Research conducted by Levent et al. using engineered human myocardium showed the effectiveness of roxadustat in mitigating hypoxia/reoxygenation injury. Importantly, their findings demonstrated that roxadustat not only prevents contractile failure but also significantly reduces apoptosis in engineered human tissue, which is in line with our findings [
29]. This revelation is particularly crucial given the complexities of replicating human cardiac pathology in animal models.
Considering these insights from engineered human tissue, which mirror our observations, and those from other animal model studies, we believe that our data further high-light the translational potential of PHIs in myocardial infarction therapy. The combined evidence strongly supports the therapeutic use of roxadustat in real-world clinical scenarios. A recently published study by Yazaki et al. in patients with HF and CKD showed that the PHI vadadustat led to improvements in anemia and symptoms of HF, also arguing for the use of PHI in clinical practice [
30]. Another study is currently investigating the effect and safety of roxadustat in the treatment of type 4 cardiorenal syndrome [
31].
However, the temporal aspect of this treatment necessitates further exploration, given the non-discriminative activation of both HIF-1 and HIF-2 by PHIs. While short-term upregulation of collagen synthesis via HIF-1 is seemingly advantageous, its prolonged activation could be disadvantageous. In line with this notion, Ikeda et al. presented findings suggesting that an excessive and prolonged elevation of HIF-1 could potentially culminate in cardiac rupture, a process thought to be mediated by another HIF-1 target gene, tumor protein p53 [
32].
These observations underscore the imperative for a carefully balanced approach to HIF modulation in therapeutic strategies. Future investigations should aim to elucidate the optimal therapeutic window to maximize reparative benefits while averting harmful consequences. However, it is important to note that an initial treatment, even before reaching the catheter lab, appears to be important to exploit the protective effects fully.
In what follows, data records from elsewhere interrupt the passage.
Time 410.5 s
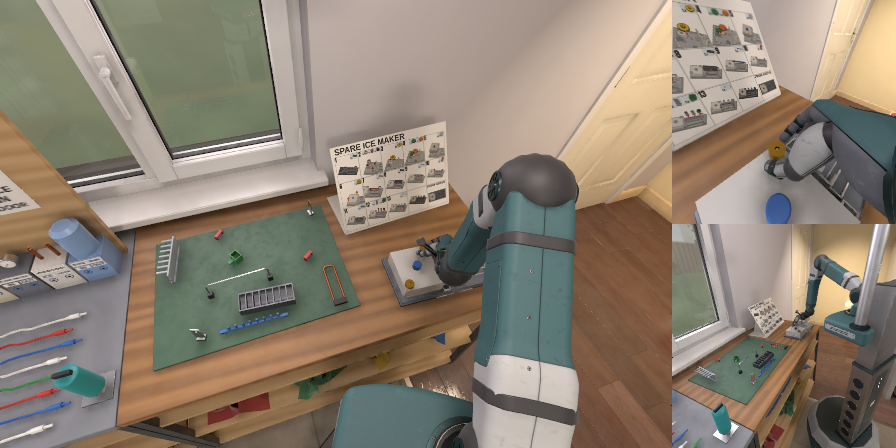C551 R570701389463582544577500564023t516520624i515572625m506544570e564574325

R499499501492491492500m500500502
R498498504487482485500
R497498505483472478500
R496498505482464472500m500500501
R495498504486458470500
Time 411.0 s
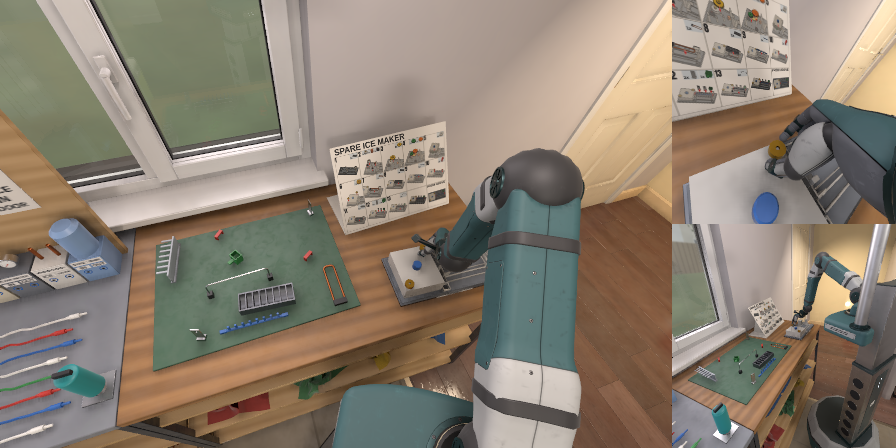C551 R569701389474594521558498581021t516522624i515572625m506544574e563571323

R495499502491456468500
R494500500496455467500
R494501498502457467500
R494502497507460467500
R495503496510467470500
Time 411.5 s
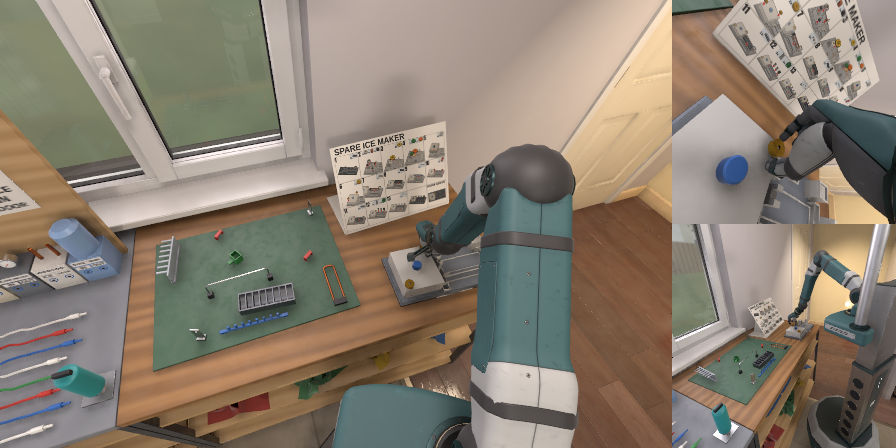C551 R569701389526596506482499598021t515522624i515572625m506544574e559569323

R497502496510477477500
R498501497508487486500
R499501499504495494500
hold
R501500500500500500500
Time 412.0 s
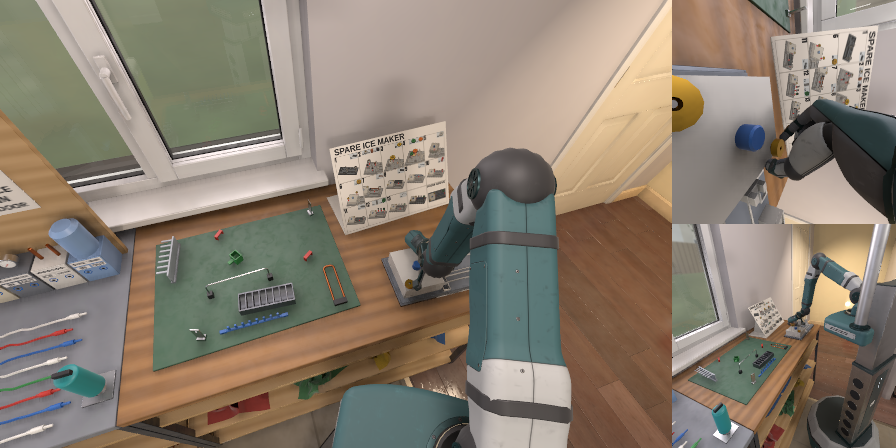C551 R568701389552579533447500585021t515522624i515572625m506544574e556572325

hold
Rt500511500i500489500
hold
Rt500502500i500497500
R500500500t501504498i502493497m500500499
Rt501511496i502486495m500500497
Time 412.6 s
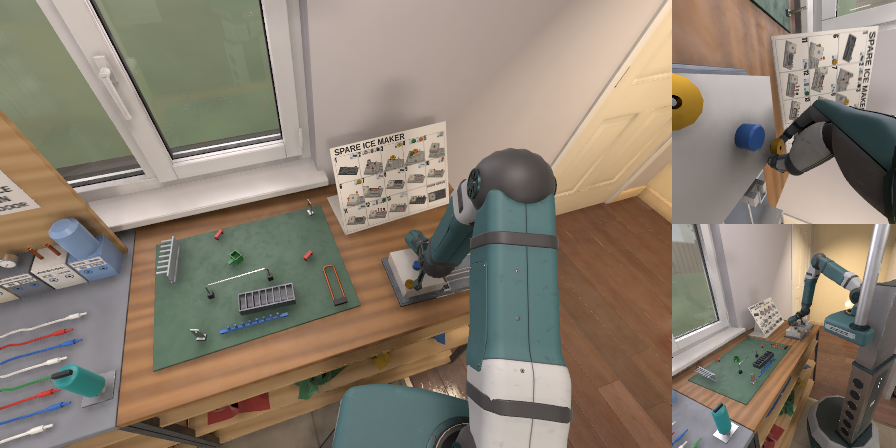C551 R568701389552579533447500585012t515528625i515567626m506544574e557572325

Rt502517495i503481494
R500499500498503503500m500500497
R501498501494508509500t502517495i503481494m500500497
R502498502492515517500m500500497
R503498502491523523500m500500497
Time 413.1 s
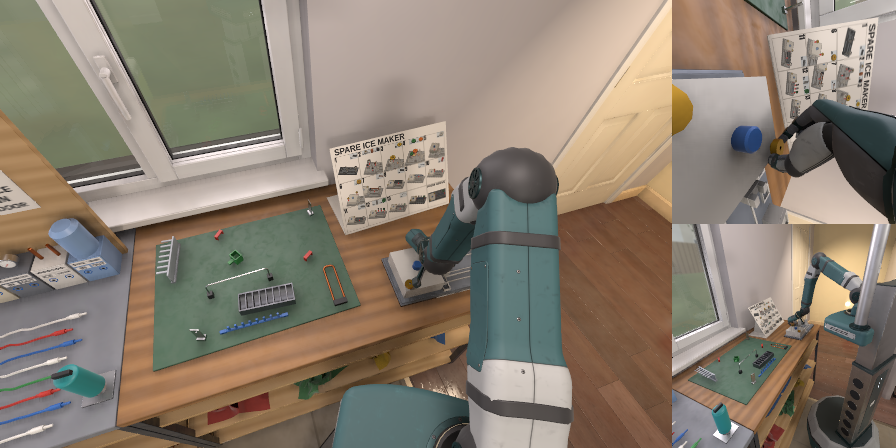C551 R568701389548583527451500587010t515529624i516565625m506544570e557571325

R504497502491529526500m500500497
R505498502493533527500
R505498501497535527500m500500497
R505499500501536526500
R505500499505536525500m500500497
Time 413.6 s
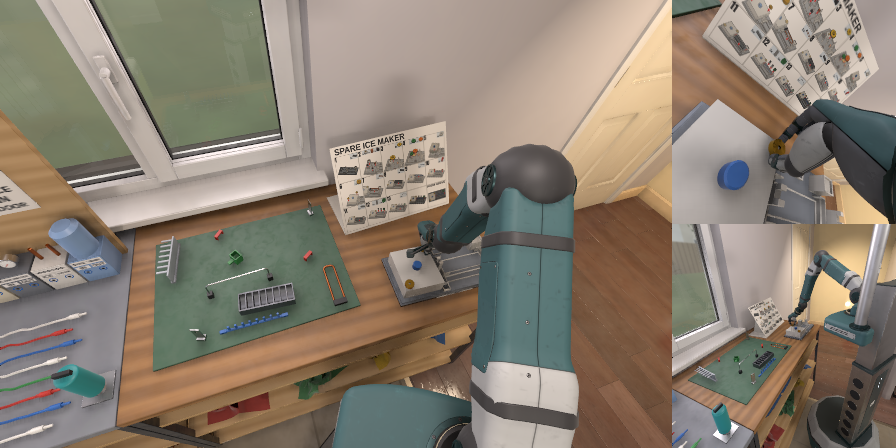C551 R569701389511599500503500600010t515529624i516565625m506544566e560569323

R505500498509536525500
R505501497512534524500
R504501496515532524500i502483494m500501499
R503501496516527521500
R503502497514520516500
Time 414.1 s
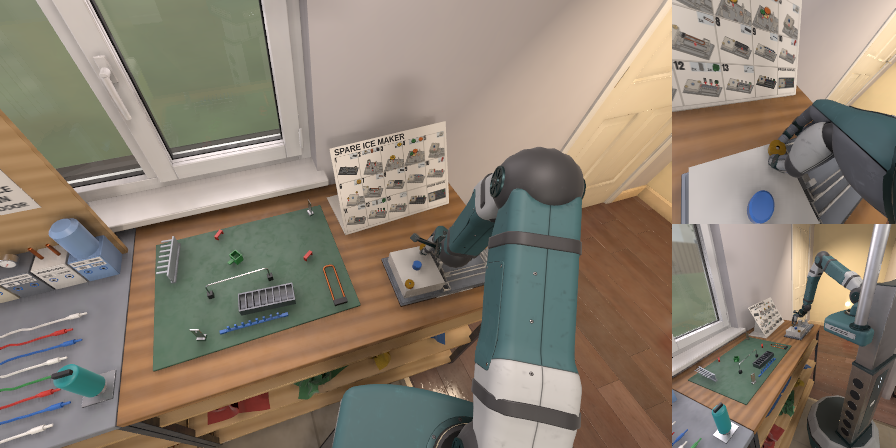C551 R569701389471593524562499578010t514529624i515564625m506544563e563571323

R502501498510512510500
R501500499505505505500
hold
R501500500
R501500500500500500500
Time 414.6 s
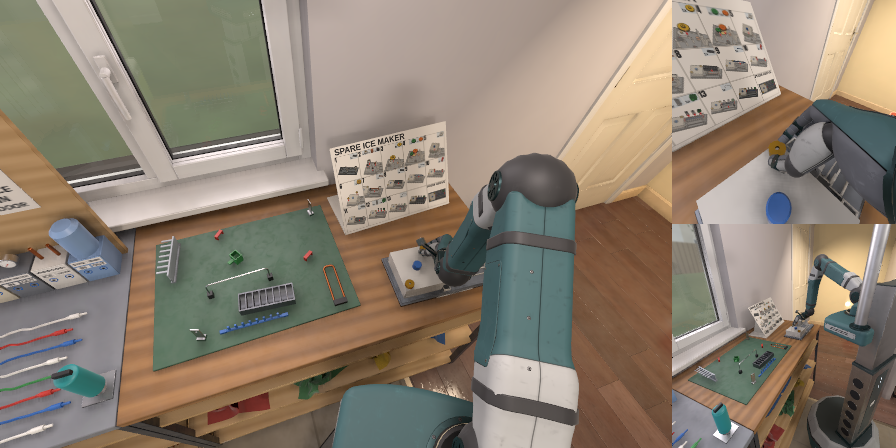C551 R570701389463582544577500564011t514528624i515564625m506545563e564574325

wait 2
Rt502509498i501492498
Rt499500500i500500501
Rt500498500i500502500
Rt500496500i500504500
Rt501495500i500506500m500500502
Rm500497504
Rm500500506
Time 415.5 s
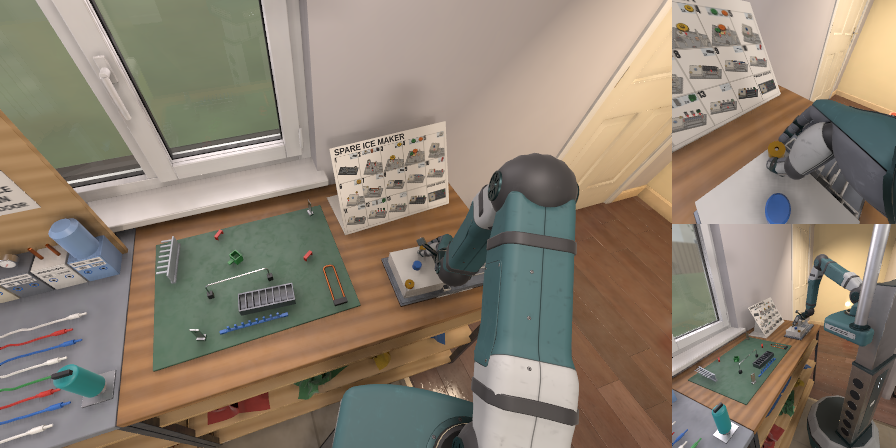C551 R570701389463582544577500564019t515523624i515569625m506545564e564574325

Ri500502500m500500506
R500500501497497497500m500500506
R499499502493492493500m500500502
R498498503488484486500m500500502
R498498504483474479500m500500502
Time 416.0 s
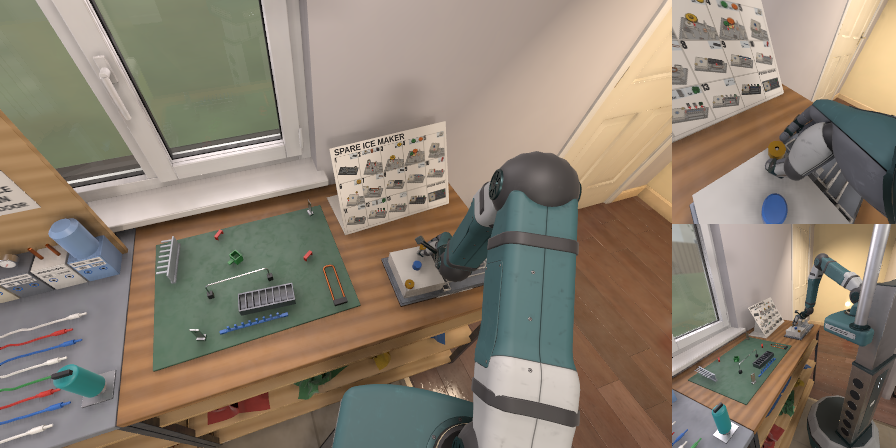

In our study, we conducted in vivo experiments where we administered a dosage of 50 mg of roxadustat per kg of body weight. The dose used in this mouse model corresponds to a human equivalent dose of approx. 4 mg/kg, which is 1.6 times higher than the dose of 2.5 mg/kg used in clinical trials in humans [
33,
34]. In a clinical setting, it might be important to tailor dosages according to individual hemoglobin levels since it is known that iron deficiency worsens symptoms of heart failure. Patients without anemia may necessitate lower dosages, and potential side effects such as hypertension and thrombosis have to be considered.